Last Thursday, Steven J. Miller, associate professor of mathematics, kicked off the 2015 faculty lecture series with his lecture entitled “Why the IRS cares about the Riemann Zeta Function and Number Theory (and why you should too!).” This lecture was the first of five faculty lectures, the next four of which will take place on consecutive Thursdays starting Feb. 26.

The focal point of Miller’s talk was Benford’s law. “My goal today is to explain to you what is Benford’s law,” Miller said. “Where does it occur? Why does it occur? Why do we care about its occurrence? And what can we use this for?” The motivating question for his lecture was: For a nice data set, what percent of the leading digits are one? A leading digit is the first digit in a number, so for example, the leading digit in the number 12 is one. The natural guess, Miller said, was 10 percent, though this guess is immediately corrected to 11 percent upon considering that zero will never be a leading digit.

Benford’s law shows, however, that in nature, this doesn’t occur. In fact, approximately 30 percent of leading digits for a data set are a one. This holds for data sets such as the Fibonacci numbers, most common iPhone passcodes and distance of stars from Earth.

Miller went on to discuss examples where Benford’s law applies. The examples were numerous and ranged from recurrence relations to special functions such as factorials to hydrology and financial data. He also mentioned numerous applications of Benford’s law, such as analyzing round-off errors and detecting tax and image fraud. “It may not be fraud,” Miller said. “It may just be the system is not reporting values properly. So this could be data integrity. There may be nothing malevolent going on but you may have values being recorded improperly, and Benford’s law becomes a very nice way to check this.”

Miller went on to state Benford’s law mathematically.

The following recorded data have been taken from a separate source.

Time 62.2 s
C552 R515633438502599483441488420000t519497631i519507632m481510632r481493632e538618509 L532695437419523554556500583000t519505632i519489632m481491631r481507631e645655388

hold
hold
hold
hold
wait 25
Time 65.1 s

He then gave a brief overview of modular arithmetic, explaining to the audience how time and clocks are a good example. He asked his son what time it would be four hours after 10 a.m. and his son correctly answered 2 p.m. “We say two numbers are the same mod c if their difference is a multiple of c,” Miller said. For example, clocks operate in modulo 12 arithmetic, so 10 plus four is equal to 14 normally, but 14 is congruent to two mod 12 because 14 minus two equals 12, which is a multiple of 12. Miller continued giving the audience the machinery to determine whether two numbers have the same leading digits, making the key observation that two numbers have the same leading digits if and only if their logs are congruent mod one, thus converting the problem to one of an analysis of logarithms.

“The key ingredient in a lot of the proofs is this notion of equidistribution,” Miller said.

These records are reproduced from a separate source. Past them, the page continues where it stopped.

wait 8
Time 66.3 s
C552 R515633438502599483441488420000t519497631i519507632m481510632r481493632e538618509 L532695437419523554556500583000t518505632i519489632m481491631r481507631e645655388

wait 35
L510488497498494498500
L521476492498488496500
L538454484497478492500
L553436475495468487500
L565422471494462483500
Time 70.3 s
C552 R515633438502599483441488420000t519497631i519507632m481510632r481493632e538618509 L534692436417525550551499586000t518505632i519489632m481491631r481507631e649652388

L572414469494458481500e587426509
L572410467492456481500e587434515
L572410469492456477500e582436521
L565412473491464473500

“We say a sequence of numbers is equidistributed modulo one if the fraction of the time it lands in the interval is the relative length of that interval. So let’s say all of our numbers, the only possible values they take are between zero and one. Then what does it mean for my sequence to fall equidistributed in the interval, to fall uniformly in the interval? It means the fraction of the time I land in the subinterval (a,b) is just the length of the interval b minus a.”

An important theorem arises from this, which says that if a number is irrational, then the integer multiples of that number are equidistributed mod one. For example, the square root of pi is irrational, and looking at n times the square root of pi for n less than or equal to 10,000, Miller showed that “very quickly, this settles into equidistributed behavior.”

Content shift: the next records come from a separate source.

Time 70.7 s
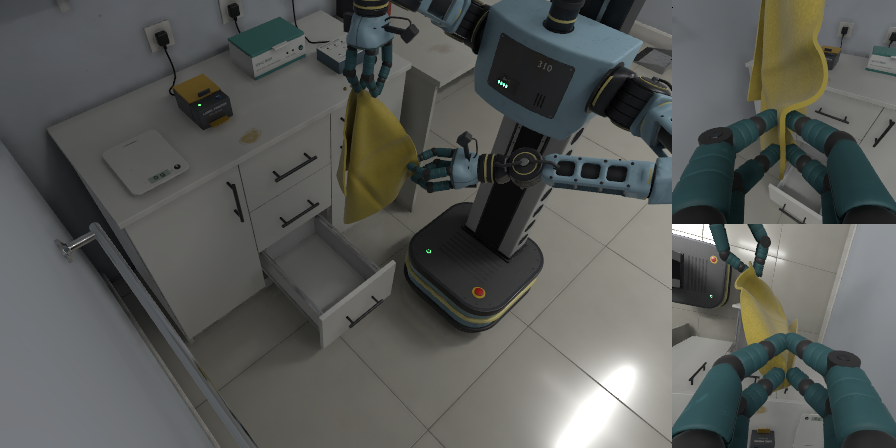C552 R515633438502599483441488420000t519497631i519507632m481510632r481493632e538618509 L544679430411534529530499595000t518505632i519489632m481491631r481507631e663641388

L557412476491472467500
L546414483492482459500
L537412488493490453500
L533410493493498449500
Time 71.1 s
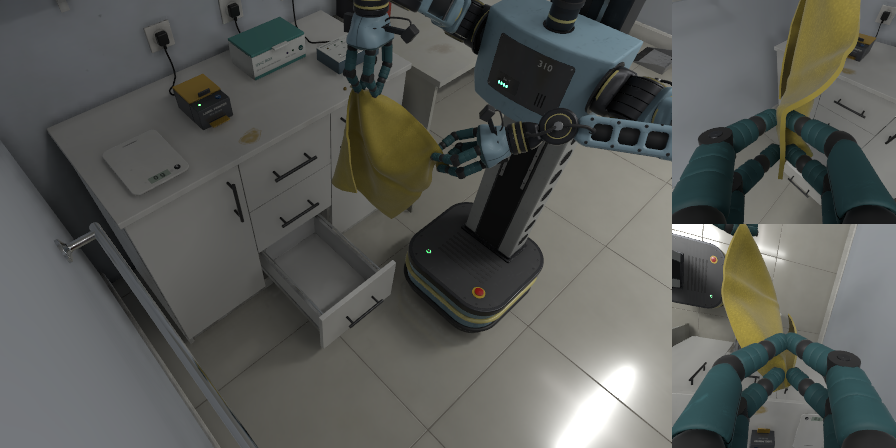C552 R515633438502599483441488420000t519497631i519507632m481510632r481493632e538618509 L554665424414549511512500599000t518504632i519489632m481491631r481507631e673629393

“It turns out your initial data set is Benford, it has this digit bias, if and only if this transform data set [via logarithms] falls evenly in the interval zero to one when we look at just the fractional parts,” Miller said.

For example, two to the n is Benford because the log base 10 of two to the n is equal to n times the log base 10 of two, which is n times an irrational number, which falls uniformly, as proven earlier in the talk. Miller went on to sketch the proof that the Fibonacci numbers are indeed Benford, and in fact, most linear recurrence relations are as well.

To end his talk, Miller gave the audience a concrete example of how the IRS used Benford’s law to discover fraud. “An audit of a bank revealed a huge spike of numbers starting with first digits … 48 and 49,” after accounting for Benford’s law. A bank officer had been having his friends get credit cards, run up balances just below 5000 dollars, and then the officer would write the debts off.

“The bank had an internal limit of 5000 dollars. It wasn’t worth their time to investigate a stolen credit card with fifteen dollars in charges,” Miller said. “The mistake a lot of the banks were making was they had a fixed line … What you should really do is you should say we investigate everything above 60,000 and then we randomly investigate some subset of things below 60,000.” Benford’s law allowed the bank to notice this unusual pattern in the credit card charges and helped it catch the offender.